With activity in many industries sharply curtailed in an effort to reduce the spread of COVID-19, some economists say a recession is inevitable, if not already in action. From a market perspective, we have already experienced a drop in stocks, as prices have likely incorporated the growing chance of recession.
As investors, you may be tempted to abandon equities and go to cash because you fear the implications of a recession. That's only natural. You may also want to wait it out before putting new savings in the investment plan. Sure, that makes sense.

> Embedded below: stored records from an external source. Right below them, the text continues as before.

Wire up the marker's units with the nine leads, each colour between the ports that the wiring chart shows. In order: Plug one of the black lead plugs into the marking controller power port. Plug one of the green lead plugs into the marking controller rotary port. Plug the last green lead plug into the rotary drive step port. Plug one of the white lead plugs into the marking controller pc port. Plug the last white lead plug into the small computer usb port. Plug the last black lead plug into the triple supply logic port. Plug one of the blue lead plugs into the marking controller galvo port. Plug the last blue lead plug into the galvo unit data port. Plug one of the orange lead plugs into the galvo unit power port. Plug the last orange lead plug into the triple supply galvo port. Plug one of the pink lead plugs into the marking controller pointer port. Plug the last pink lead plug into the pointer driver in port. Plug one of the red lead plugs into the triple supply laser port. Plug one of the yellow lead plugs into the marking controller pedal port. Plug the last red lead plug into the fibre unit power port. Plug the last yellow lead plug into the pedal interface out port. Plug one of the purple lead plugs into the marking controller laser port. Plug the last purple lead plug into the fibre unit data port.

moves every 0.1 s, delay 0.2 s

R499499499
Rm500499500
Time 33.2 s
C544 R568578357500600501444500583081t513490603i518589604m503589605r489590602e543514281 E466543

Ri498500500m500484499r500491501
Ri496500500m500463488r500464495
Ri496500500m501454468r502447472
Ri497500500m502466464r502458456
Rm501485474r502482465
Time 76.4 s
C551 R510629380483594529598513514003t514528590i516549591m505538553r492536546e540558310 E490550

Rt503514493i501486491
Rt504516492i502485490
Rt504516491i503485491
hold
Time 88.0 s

It's important to keep in mind that across the two years following a recession’s onset, equities have a history of positive performance. Data covering the past century’s 15 US recessions show that investors tended to be rewarded for sticking with stocks.
Exhibit 1 below shows that in 11 of the 15 instances, or 73% of the time, returns on stocks were positive in the two years after a recession began. The annualized market return in the two years following a recession’s start averaged 7.8%.
Growth of wealth calculated for the 24 months after the peak month of the business cycles as identified by the National Bureau of Economic Research (NBER). Sample includes 15 recessions as identified by the NBER from October 1926 to December 2007. NBER define recessions as starting at the peak of a business cycle.
Recessions understandably trigger worries over how markets might perform. But history can be a comfort for investors wondering whether now may be the time to move out of stocks.
Stick to your long-term plan, and you'll see the benefits.